LEW21 commented Apr 10, 2018

https://url.spec.whatwg.org/commit-snapshots/a1b789c6b6c36fcdb16311da5abd177e84151fca/#url-parsing

For each byte in buffer:​

If byte is less than 0x21 (!), greater than 0x7E (~), or is 0x22 ("), 0x23 (#), 0x3C (<), or 0x3E (>), append byte, percent encoded, to url’s query.

Otherwise, append a code point whose value is byte to url’s query.

This leads to creation of invalid URLs - ones that contain [, \, ], ^, `, {, |, }, which are neither URL code points nor '%' and trigger validation errors:

Otherwise:

If c is not a URL code point and not U+0025 (%), validation error.

I think that either:

  • the list of valid query characters should be expanded to include more characters, or
  • these ones should be escaped too.

Related issues: #378, #17

@LEW21 LEW21 changed the title "For each byte in buffer: If byte is less than ..." query state: "For each byte in buffer: If byte is less than ..." Apr 10, 2018
@LEW21 LEW21 changed the title query state: "For each byte in buffer: If byte is less than ..." query state: Parser generates invalid URLs Apr 10, 2018
@LEW21
Copy link
Author

LEW21 commented Apr 10, 2018

Actually, there is a similar problem for other URL parts, too.
image

For example:

  • generated path may contain [, \, ], ^, | - which are not valid there;
  • generated fragment may contain the above and #, {, } - which are not valid there;
  • if state override is given, valid path may contain ? (which will be then escaped)

@LEW21
Copy link
Author

LEW21 commented Apr 10, 2018

I'd also consider excluding ` from the fragment percent-encode set, like it was excluded from query in #17, so that fragment percent-encode set is contained within query percent-encode set.

@annevk
Copy link
Member

annevk commented Apr 11, 2018

I don't think we're in a position to change these, unless implementations vary enough for a particular code point that there's some leeway.

What we should maybe do is document the when the parser doesn't "fixup" an invalid URL more clearly.

@domenic
Copy link
Member

domenic commented Apr 11, 2018

I think it would definitely be worth attempting to change these if at all possible, or else expanding the definition of valid URL.

@annevk
Copy link
Member

annevk commented Apr 11, 2018

I don't think we can change most of these due to compatibility, but if someone wants to have another attempt at doing the research I'm willing to assist.

I don't think we should change the definition of what's valid either though.

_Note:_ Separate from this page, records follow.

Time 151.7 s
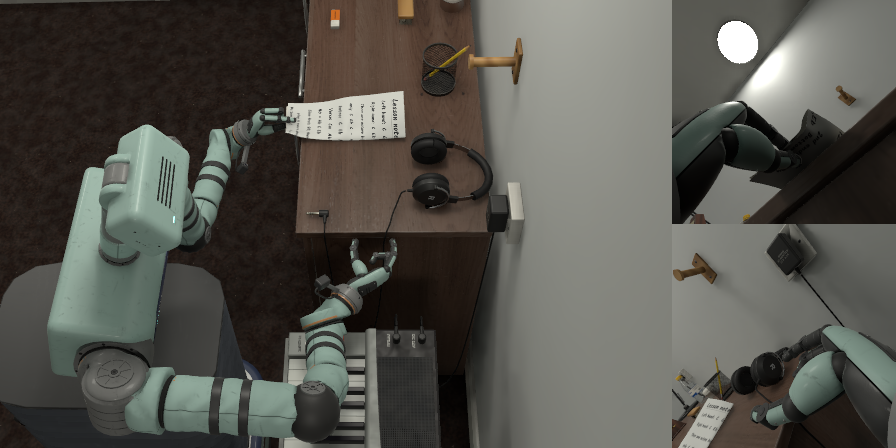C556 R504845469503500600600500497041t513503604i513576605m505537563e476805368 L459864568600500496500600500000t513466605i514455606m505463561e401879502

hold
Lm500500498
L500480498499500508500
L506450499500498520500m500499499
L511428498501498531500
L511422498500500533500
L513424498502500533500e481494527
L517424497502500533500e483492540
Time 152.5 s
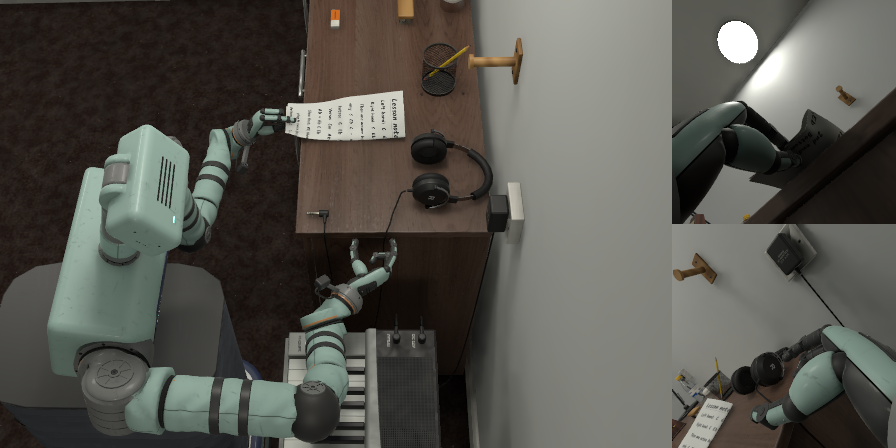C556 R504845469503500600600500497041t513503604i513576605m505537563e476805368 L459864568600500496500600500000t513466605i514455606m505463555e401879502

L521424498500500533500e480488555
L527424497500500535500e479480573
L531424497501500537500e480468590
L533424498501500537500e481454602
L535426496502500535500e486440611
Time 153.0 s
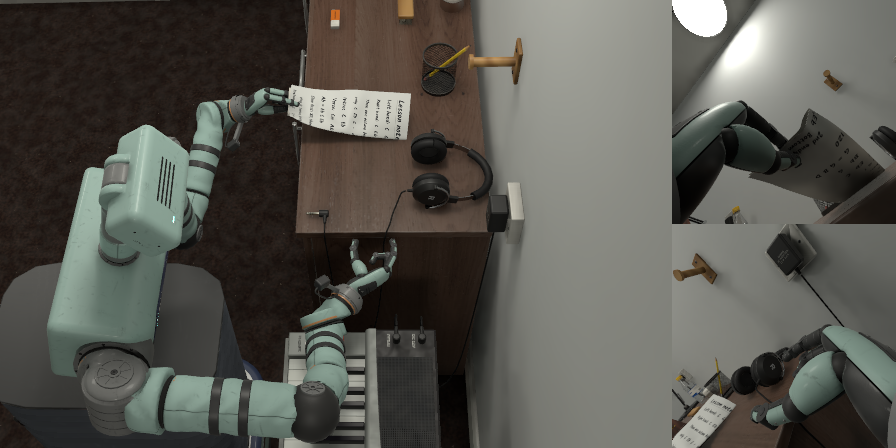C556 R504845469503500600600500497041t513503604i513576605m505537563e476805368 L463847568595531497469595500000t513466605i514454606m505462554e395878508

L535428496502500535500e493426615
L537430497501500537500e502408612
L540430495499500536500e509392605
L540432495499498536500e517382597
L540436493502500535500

Validity in part helps signaling problems you might face, including with legacy software. (Same as with HTML.)

@domenic
Copy link
Member

domenic commented Apr 11, 2018

It seems extraordinarily strange that we're not only giving developers the tools to create invalid URLs, but we're also encouraging other standards to produce invalid URLs and pass them on to the rest of the ecosystem (e.g., over HTTP). In that case I'd question why we're calling such URLs invalid at all. At that point they're just "URLs produced by all software that follows the URL Standard", and validity doesn't buy us much.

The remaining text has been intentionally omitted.